M 3.4 Earthquake Hits 19 km SSE of Pāhala, Hawaii

Source: USGS · Hawaii

Areazine synthesizes this USGS earthquake report directly from USGS's official public data feed. See our methodology for full source attribution and refresh cadence.

A minor earthquake of magnitude 3.4 struck 19 km SSE of Pāhala, Hawaii, at a depth of about 32 km, with one person reporting it was felt.

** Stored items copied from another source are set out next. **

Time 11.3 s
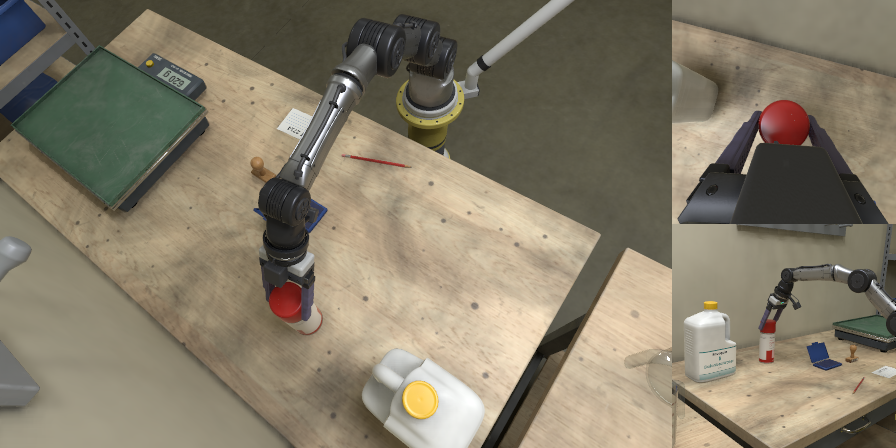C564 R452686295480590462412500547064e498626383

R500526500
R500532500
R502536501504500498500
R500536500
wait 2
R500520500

What this USGS earthquake report tells you, and what most readers miss

This notice was issued by USGS on April 22, 2026 and geographically references Hawaii. Its severity classification of "low" signals how the issuing agency weighs the risk of harm if no action is taken - "critical" and "high" tier alerts typically carry direct consumer actions, while "medium" and "low" tend toward informational guidance or monitoring advisories. The category it belongs to - Earthquakes - determines the monitoring protocol behind it, which shapes what follow-up action (checking for structural damage, watching for aftershocks, reviewing local building codes) is relevant and which agency holds authority over the assessment.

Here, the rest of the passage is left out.